It's important to note is that this proposal doesn't restrict the amount of control a WebGPU author has. If an author wants to allocate their own map/copy buffer and explicitly copy the data to/from it on its way to its final destination (as they would do today), they can still do that, and no invisible-under-the-hood temporary buffers would be allocated.

This proposal also has a natural path forward for read/write mapping.

Dec 07 '21 01:12 litherum

Overall I'm worried about modifying the buffer mapping mechanisms this late, when it was perhaps the single most difficult part of the API to find a good design for and reach consensus on.
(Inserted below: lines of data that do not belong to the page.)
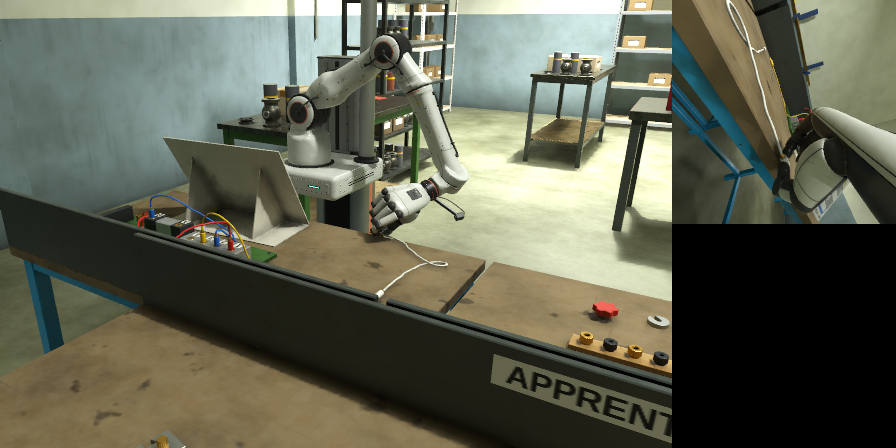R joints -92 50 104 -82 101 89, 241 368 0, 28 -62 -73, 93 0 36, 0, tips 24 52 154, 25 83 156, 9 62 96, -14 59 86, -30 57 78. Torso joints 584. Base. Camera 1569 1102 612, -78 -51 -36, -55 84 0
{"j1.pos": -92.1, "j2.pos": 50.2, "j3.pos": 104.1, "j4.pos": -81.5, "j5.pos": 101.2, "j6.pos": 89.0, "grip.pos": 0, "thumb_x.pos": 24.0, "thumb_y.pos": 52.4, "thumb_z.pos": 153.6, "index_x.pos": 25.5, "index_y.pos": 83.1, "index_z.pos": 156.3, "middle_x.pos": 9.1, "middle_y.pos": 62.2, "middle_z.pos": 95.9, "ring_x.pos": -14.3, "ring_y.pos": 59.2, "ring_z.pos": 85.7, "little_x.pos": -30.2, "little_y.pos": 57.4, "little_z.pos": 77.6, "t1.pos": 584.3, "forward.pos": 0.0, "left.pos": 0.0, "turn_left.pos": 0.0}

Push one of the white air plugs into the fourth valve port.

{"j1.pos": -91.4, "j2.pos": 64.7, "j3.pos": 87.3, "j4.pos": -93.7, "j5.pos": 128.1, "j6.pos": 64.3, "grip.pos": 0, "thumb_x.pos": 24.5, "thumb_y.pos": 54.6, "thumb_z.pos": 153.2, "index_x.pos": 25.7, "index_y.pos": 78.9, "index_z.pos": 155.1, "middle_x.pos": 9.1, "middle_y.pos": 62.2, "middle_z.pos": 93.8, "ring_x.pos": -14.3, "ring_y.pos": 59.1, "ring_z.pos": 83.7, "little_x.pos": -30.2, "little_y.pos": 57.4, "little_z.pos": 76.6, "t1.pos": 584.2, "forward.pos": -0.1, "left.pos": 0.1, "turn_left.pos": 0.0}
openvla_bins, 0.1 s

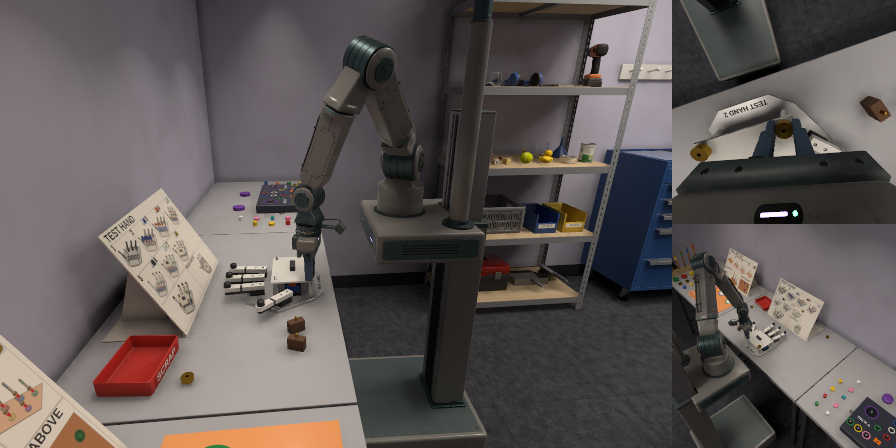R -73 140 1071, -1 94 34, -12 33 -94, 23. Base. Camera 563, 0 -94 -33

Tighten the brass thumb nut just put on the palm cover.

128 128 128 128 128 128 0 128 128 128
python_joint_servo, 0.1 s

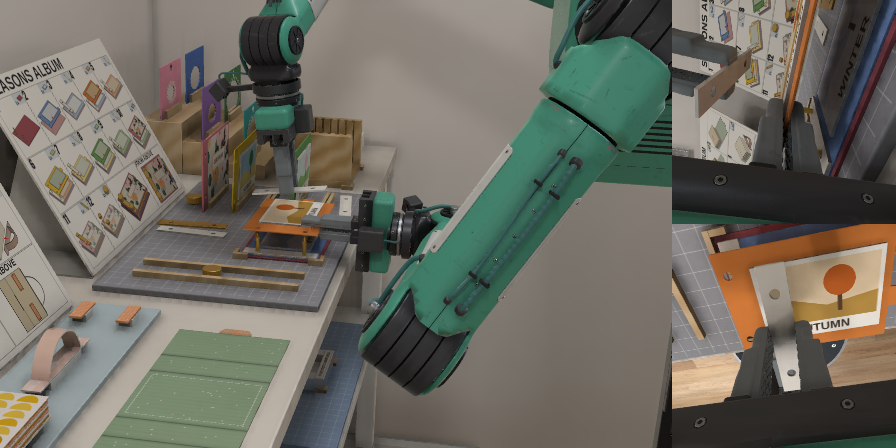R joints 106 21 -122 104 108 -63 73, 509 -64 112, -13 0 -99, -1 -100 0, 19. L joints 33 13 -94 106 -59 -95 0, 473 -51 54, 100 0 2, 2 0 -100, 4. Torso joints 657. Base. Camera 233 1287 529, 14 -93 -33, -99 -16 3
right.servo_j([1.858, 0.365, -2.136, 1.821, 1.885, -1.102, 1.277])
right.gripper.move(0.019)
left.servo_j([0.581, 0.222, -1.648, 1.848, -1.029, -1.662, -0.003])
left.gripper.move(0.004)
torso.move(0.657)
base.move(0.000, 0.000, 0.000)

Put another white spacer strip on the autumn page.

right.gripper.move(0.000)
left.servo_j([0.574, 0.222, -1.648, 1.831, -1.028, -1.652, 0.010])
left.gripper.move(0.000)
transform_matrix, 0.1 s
I think a UMA optional feature would make a

We discussed the slight inefficiencies that UMA has with the current mapping mechanism multiple times in F2F, and https://github.com/gpuweb/gpuweb/issues/605 suggests a UMA feature could be done to optimize this later (later could be now). The proposal is interesting but has some issues.

Side note: there is also mappedAtCreation which was added so that the initial upload of data in buffers can be made perfectly efficient on UMA systems. (up to the copies necessary for the process separation).

Multiple buffers per `GPUBuffer`

It breaks down the model that one WebGPU buffer == one underlying API buffer. This is a pretty useful thing to keep because it makes it very clear to the developer what the memory cost of things is. That you can have temporary staging for mappedAtCreation, and potentially shmem wrapped in the ArrayBuffer given to JS is already very difficult for developers to reason about in terms of cost.

Cost of consistency for `MAP_WRITE`

Currently MAP_WRITE buffers give you an ArrayBuffer that contains the current content of the buffer. Since the buffer can only be written by Javascript, no copies are ever needed to update the content of the buffer, it's just the ArrayBuffer wrapping shmem shared between the GPU and Web processes. If the GPU can write to the buffer, then we need to copy data from the UMA buffer to the shmem (or even worse, from VRAM to readback to shmem).

On the other side, if we say that mapAsync(MAP_WRITE) always zeroes the buffer, then in most cases the CPU has to zero the buffer, since the UMA/readback buffer isn't shared with the Web process. Either there's a memset(0) or a memcpy from the UMA buffer to the shmem.

Consistency for `MAP_READ`

What happens when Javascript writes into the buffer mapped for reading? Assuming you are able to create an MTLBuffer from a shmem FD to reduce the number of copies to the maximum, the writes that Javascript did all of a sudden become visible to the GPU, while an all other configurations, Javascript writing to the buffer doesn't have any visible effect for the GPU?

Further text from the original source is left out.